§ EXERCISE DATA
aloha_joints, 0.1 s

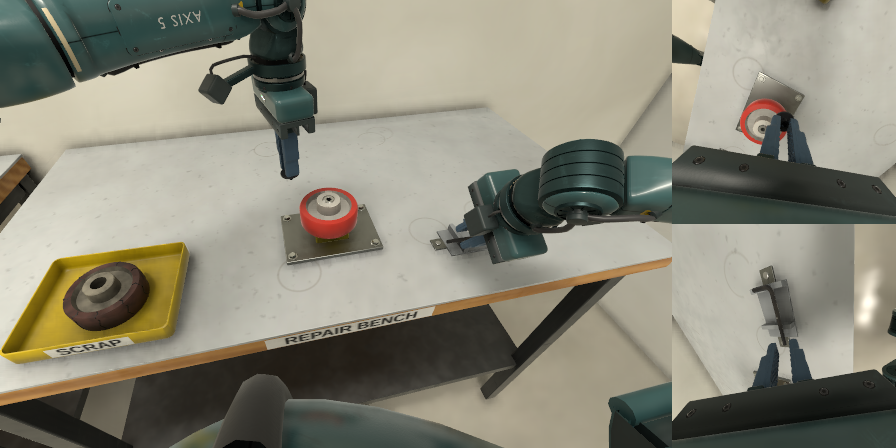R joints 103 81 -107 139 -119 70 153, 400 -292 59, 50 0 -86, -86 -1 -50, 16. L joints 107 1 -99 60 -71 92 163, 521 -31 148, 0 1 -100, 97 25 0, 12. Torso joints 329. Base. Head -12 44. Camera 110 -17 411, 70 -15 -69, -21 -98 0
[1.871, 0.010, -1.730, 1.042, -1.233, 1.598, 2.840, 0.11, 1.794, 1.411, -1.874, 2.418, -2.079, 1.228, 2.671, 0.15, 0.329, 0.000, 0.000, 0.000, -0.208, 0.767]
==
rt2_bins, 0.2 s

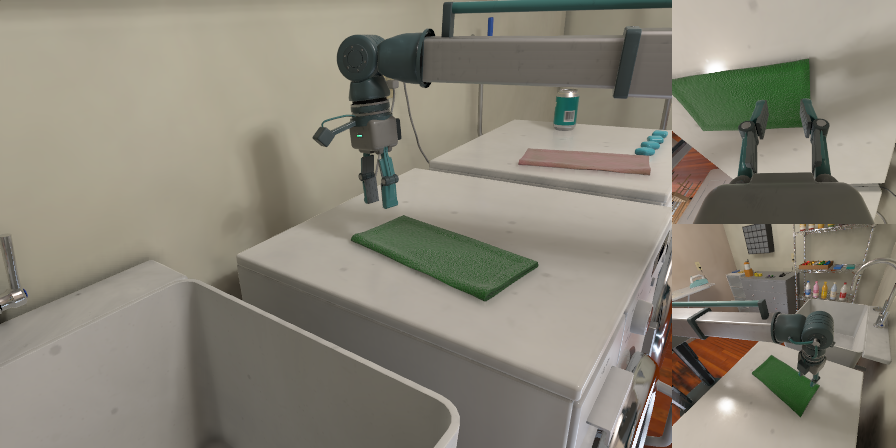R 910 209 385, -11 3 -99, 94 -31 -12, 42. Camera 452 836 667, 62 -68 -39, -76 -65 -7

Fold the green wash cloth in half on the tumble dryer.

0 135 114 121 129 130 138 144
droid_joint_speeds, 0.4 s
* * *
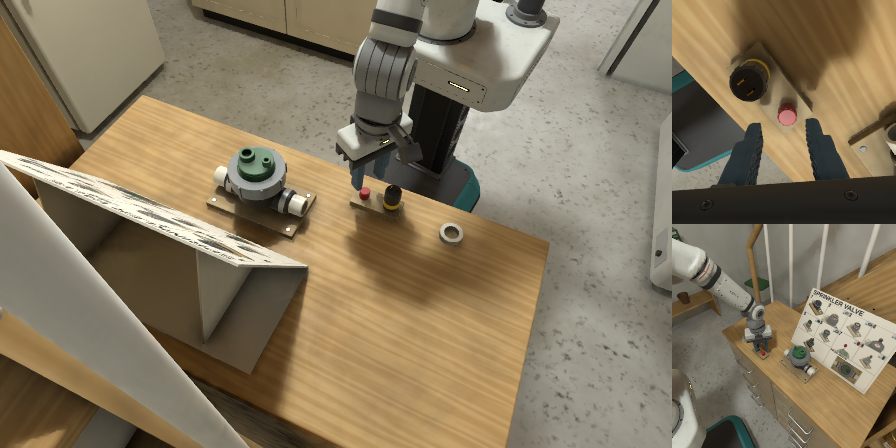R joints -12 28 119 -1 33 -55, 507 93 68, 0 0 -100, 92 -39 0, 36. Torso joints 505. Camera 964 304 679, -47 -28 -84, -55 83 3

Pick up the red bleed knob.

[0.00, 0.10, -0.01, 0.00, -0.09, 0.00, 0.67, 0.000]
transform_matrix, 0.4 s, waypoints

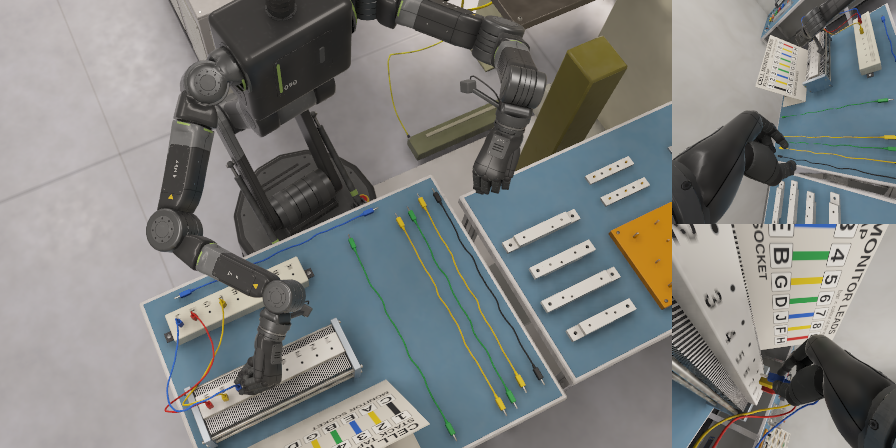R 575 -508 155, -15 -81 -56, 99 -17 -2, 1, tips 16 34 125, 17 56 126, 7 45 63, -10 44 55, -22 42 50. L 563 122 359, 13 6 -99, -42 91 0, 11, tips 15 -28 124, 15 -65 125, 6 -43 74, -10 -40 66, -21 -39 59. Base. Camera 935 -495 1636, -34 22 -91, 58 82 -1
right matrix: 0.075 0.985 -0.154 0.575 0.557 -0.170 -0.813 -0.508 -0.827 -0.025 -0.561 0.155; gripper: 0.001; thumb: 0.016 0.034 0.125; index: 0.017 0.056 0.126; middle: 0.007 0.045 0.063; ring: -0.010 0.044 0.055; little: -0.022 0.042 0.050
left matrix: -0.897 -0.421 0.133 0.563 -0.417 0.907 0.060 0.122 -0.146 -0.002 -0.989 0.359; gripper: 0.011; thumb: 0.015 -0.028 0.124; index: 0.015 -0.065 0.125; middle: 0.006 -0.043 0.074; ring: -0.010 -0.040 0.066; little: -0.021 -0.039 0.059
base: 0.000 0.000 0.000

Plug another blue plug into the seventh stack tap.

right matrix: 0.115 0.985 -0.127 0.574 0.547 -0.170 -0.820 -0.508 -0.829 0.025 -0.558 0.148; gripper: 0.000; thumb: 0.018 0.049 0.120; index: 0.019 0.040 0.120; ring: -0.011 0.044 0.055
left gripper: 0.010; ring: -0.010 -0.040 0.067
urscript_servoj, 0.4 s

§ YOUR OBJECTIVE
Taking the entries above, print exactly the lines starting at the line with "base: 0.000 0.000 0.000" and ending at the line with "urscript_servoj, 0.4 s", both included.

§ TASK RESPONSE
base: 0.000 0.000 0.000

Plug another blue plug into the seventh stack tap.

right matrix: 0.115 0.985 -0.127 0.574 0.547 -0.170 -0.820 -0.508 -0.829 0.025 -0.558 0.148; gripper: 0.000; thumb: 0.018 0.049 0.120; index: 0.019 0.040 0.120; ring: -0.011 0.044 0.055
left gripper: 0.010; ring: -0.010 -0.040 0.067
urscript_servoj, 0.4 s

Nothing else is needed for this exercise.